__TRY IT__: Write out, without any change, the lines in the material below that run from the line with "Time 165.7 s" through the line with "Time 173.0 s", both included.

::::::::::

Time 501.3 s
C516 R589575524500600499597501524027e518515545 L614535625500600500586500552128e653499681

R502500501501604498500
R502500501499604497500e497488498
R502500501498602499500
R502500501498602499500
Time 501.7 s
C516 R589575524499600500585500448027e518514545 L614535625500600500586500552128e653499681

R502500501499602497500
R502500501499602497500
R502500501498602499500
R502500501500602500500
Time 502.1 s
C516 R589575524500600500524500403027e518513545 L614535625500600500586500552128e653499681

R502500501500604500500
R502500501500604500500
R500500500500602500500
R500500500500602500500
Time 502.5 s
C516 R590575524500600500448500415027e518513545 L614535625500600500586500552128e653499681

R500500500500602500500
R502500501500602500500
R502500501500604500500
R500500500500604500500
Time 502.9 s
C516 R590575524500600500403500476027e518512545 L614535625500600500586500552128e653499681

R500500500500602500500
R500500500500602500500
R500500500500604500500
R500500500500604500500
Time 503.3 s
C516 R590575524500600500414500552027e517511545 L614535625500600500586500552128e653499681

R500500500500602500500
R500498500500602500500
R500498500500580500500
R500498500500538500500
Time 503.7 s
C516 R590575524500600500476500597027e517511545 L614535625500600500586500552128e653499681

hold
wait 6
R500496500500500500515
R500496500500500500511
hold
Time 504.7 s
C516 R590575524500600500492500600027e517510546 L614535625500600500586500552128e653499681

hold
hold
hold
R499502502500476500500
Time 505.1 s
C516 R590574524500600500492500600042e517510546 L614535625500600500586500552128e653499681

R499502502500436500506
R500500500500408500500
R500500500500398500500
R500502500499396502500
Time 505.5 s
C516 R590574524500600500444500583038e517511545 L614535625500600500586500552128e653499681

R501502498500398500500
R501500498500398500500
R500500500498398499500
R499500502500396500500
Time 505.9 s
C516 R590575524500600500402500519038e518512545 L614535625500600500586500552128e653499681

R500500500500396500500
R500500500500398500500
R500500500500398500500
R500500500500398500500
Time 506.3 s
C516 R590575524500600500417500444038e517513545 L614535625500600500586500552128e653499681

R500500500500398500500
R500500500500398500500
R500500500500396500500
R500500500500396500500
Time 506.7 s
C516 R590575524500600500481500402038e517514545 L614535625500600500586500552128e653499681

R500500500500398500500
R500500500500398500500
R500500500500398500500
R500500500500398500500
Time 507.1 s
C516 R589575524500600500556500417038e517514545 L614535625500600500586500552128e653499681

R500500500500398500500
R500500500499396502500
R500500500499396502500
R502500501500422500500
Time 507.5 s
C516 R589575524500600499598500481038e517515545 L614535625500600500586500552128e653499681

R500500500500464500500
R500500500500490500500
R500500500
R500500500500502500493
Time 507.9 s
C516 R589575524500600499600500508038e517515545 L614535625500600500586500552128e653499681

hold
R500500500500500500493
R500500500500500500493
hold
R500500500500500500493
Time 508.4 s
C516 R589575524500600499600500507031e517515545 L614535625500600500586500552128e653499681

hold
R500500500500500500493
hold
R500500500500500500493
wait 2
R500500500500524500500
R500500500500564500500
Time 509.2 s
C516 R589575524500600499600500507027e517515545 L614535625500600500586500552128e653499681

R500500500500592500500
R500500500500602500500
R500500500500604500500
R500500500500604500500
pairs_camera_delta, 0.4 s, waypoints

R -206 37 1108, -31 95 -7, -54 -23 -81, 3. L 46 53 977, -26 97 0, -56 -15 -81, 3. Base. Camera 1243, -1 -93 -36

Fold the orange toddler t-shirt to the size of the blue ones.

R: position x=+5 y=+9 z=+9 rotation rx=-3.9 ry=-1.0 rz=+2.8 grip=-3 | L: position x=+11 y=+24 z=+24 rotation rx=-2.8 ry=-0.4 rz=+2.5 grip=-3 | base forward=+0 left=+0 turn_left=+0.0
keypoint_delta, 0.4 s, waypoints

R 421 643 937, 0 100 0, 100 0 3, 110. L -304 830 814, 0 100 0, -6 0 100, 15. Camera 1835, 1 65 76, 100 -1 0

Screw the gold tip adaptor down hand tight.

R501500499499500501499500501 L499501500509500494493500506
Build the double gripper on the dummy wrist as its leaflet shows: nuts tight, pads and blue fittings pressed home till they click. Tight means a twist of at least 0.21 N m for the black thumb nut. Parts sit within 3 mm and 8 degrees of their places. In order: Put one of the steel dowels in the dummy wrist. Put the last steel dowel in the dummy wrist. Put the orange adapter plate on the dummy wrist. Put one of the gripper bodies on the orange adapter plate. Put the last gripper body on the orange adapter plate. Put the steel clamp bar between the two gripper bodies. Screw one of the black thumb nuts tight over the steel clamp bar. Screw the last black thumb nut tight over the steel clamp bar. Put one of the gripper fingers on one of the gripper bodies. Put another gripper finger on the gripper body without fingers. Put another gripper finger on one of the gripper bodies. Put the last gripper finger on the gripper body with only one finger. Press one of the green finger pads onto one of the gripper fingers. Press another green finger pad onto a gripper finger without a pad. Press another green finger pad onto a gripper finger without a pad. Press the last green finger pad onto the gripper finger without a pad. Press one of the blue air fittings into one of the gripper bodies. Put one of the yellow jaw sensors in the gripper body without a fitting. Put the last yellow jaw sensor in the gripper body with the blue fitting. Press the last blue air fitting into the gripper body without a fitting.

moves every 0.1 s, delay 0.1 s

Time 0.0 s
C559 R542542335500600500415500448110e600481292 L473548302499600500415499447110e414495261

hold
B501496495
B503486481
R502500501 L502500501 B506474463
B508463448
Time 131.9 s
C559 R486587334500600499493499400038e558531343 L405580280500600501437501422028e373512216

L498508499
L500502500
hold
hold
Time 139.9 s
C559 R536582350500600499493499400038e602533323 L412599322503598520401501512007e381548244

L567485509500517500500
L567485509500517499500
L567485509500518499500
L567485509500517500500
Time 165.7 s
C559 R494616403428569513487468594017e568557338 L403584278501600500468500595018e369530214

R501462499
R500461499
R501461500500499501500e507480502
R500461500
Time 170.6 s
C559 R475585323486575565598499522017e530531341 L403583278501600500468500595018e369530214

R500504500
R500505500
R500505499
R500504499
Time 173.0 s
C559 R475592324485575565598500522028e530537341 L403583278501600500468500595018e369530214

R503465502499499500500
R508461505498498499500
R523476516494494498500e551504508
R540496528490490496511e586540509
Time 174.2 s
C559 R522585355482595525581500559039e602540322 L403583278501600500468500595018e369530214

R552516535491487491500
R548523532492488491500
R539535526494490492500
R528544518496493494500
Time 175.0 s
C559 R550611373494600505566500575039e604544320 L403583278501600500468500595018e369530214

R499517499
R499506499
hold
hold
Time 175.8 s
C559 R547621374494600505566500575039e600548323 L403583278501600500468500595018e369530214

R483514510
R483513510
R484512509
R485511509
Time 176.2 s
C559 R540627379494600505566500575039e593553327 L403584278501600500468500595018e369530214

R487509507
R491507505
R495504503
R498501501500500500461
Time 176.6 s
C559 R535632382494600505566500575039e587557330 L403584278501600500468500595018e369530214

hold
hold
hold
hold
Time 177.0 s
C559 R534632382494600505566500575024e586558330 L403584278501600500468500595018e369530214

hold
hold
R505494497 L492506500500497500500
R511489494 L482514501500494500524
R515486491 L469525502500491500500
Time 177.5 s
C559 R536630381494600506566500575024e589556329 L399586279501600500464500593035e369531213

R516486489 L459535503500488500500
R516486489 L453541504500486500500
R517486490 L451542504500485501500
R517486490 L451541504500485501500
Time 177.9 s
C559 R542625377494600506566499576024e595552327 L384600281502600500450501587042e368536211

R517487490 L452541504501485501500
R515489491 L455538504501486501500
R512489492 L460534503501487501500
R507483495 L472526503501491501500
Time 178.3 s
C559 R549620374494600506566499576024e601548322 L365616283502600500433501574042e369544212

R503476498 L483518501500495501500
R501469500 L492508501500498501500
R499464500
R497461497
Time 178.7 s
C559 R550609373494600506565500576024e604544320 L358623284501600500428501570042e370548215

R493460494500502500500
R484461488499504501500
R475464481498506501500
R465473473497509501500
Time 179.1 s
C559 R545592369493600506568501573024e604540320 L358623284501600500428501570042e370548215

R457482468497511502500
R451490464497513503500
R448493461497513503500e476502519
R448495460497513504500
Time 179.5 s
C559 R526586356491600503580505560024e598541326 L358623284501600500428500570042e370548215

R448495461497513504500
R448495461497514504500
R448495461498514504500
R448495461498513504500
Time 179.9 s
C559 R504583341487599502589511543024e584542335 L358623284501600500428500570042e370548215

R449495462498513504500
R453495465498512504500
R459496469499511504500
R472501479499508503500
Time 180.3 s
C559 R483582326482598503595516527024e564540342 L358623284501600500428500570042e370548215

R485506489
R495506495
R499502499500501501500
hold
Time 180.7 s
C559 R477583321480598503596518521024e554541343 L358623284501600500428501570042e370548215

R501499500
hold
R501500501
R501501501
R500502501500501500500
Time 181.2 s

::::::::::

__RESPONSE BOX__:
Time 165.7 s
C559 R494616403428569513487468594017e568557338 L403584278501600500468500595018e369530214

R501462499
R500461499
R501461500500499501500e507480502
R500461500
Time 170.6 s
C559 R475585323486575565598499522017e530531341 L403583278501600500468500595018e369530214

R500504500
R500505500
R500505499
R500504499
Time 173.0 s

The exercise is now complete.